Chung’s sincere portrayals of female relationships also include surprising moments of connection and generosity. When Ro’s cousin Rachel shows up to drop her daughter off, Ro, while nursing a hangover, attempts to circumvent babysitting responsibilities. But Rachel persists. Left with Rachel’s daughter, Hailie, Ro rallies to be an adequate caretaker. Ro reads Hailie a children’s book called Eriko’s Journey, which details a harrowing story about a gray dolphin that was left in an abandoned aquarium in Japan. At the end of the book, Eriko is saved and reunites with her daughters, much to Hailie’s relief. The true ending is much bleaker, but Ro saves Hailie from the knowledge, preserving Hailie’s verdant optimism. “I don’t tell her that the real Eriko did live for two more years in Beijing,” Ro reveals to the reader, “but that she had to be kept away from other dolphins because her time alone had made her aggressive and anxious, apt to turn on them or her handlers with little provocation.”
Sea Change exemplifies Chung’s growing body of work, which explores ecological themes in exhilarating ways. While reading the novel, I was reminded of Chung’s short story “Mantis,” which was published in Wigleaf and won a Pushcart Prize. The first line describes a female praying mantis living “in a small but well-furnished and moderately priced studio apartment in an oak tree” and experiencing existential crisis as she reconsiders her carnal desires. Chung does a remarkable job characterizing nonhuman creatures, bestowing them with agency and emotional weight, and in Sea Change, the giant octopus Dolores is given the same thoughtful consideration. When it is revealed that Dolores is the last remaining trace of Ro’s father, it is easy to look at Dolores as a symbol or stand-in for him. But Dolores pushes against these expectations, sometimes compacting herself in the crevices of her tank to not be perceived. Ro is the only person Dolores is completely comfortable with, and it’s through Ro that we find ourselves also caring about this cephalopod. When Ro laments about her ex-boyfriend Tae preparing for a Mars expedition, Dolores turns maroon out of solidarity. Other times, Dolores is devious, grabbing at people’s hands or spraying water at strangers.

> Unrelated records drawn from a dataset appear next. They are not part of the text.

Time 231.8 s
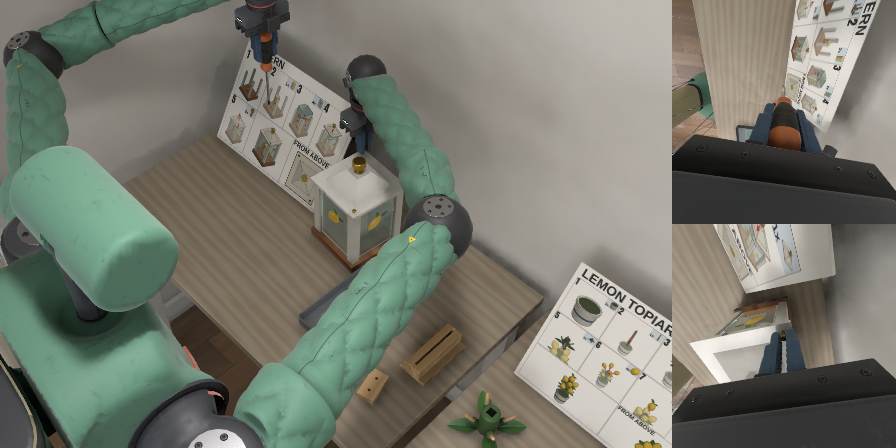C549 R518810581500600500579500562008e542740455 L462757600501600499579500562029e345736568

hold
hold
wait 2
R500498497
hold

The novel hints at a near-future setting, where humans have made a mess of Earth’s resources. Climate catastrophe motivated Ro’s father to pursue marine biology, and her ex-boyfriend goes to Mars for similar reasons. The aquarium Ro works for is downsizing, despite the urgency for preserving the remaining species that are nearing extinction. In following Ro’s growing pains, however, we also come away with a clearer, more optimistic perspective of our sense of community and place in the world. We come to see beauty in all living things, admiring how, despite harsh circumstances, they can grow and endure.
Sea Change. By Gina Chung. New York: Viking, 2023. 288 pp. $17.00.